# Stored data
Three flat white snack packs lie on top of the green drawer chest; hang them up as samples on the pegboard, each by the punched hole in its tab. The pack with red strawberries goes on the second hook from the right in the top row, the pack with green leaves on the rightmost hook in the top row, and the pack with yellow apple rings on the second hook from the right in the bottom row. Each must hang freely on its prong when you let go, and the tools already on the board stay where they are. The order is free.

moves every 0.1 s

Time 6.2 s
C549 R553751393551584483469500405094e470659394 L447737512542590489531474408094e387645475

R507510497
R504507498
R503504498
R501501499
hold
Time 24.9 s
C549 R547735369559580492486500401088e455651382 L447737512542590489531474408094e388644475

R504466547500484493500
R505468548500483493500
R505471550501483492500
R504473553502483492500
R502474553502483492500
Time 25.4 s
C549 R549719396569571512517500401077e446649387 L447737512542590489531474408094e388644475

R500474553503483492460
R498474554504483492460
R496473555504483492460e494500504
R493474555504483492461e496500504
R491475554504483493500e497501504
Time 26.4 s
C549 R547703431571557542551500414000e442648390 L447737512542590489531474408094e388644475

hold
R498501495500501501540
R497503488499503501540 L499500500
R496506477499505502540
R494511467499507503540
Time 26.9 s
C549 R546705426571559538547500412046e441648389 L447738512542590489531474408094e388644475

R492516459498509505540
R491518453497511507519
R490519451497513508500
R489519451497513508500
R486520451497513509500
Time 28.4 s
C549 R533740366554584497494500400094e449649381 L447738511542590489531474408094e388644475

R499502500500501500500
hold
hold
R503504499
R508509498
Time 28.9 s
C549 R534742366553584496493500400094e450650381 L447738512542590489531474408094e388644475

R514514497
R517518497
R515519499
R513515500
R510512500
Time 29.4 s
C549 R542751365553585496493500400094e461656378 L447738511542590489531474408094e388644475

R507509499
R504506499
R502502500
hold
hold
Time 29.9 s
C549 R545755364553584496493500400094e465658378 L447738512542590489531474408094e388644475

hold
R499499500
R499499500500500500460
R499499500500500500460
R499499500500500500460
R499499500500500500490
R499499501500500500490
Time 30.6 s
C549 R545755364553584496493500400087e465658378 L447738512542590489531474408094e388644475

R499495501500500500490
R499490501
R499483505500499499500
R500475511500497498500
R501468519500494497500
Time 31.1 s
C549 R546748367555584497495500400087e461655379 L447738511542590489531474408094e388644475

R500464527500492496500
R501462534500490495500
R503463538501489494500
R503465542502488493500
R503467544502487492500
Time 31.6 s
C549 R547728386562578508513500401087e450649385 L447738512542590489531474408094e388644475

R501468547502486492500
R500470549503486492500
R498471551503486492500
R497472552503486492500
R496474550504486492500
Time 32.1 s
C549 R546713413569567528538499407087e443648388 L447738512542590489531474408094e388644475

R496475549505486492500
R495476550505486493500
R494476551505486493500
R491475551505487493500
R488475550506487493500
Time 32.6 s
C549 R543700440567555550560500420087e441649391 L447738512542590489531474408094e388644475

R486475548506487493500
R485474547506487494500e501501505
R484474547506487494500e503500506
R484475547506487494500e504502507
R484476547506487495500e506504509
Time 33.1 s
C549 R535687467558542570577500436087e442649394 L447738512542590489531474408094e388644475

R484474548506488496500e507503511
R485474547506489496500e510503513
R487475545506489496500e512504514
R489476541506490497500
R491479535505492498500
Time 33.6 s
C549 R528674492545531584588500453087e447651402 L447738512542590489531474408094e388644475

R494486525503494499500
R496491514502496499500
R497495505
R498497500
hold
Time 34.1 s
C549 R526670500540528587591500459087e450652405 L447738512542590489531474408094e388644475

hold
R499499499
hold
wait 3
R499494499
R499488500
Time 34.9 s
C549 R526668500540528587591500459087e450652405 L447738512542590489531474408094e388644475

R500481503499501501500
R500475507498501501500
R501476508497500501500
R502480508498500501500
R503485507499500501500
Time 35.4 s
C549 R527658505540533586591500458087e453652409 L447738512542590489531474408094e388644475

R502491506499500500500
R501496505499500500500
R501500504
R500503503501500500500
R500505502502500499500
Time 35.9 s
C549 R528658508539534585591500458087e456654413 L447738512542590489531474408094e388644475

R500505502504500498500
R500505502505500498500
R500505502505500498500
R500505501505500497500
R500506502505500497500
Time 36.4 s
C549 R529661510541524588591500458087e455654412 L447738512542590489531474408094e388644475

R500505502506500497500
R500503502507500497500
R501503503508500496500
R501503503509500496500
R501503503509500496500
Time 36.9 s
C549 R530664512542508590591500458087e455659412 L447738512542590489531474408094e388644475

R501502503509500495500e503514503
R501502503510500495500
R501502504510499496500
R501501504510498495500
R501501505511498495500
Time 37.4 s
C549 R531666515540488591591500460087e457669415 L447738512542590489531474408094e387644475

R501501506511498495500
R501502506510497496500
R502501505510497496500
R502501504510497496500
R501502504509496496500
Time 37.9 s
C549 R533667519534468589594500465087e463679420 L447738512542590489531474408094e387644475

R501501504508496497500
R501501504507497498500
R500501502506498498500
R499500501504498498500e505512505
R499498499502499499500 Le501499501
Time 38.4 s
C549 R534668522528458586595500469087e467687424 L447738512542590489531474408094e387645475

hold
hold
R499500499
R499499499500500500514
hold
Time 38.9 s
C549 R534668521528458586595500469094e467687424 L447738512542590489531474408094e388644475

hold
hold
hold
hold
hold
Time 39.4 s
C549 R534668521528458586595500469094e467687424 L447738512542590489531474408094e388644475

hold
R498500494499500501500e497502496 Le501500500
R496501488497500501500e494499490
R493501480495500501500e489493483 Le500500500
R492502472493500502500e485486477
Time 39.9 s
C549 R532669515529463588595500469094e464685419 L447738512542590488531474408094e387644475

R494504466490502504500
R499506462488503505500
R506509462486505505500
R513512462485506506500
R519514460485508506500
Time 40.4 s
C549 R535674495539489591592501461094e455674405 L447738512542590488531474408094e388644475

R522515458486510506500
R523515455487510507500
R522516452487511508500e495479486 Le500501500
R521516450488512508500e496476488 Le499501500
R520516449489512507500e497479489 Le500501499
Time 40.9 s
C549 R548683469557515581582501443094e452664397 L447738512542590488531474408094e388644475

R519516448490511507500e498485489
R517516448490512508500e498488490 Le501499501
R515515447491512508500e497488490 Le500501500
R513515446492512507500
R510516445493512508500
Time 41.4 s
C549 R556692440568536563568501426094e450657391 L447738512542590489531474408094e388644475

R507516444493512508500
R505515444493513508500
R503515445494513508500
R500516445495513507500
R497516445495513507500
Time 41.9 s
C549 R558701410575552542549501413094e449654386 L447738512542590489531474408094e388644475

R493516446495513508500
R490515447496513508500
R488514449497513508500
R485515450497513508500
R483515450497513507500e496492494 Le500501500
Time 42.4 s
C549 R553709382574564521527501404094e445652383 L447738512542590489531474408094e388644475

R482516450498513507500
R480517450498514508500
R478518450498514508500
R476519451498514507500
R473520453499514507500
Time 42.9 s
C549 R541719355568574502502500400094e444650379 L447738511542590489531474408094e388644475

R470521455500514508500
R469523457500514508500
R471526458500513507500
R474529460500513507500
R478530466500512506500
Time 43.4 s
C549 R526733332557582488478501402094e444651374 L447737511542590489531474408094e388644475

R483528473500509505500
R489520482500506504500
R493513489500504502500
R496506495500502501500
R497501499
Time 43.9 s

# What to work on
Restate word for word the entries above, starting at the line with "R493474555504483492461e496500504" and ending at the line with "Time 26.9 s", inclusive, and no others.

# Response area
R493474555504483492461e496500504
R491475554504483493500e497501504
Time 26.4 s
C549 R547703431571557542551500414000e442648390 L447737512542590489531474408094e388644475

hold
R498501495500501501540
R497503488499503501540 L499500500
R496506477499505502540
R494511467499507503540
Time 26.9 s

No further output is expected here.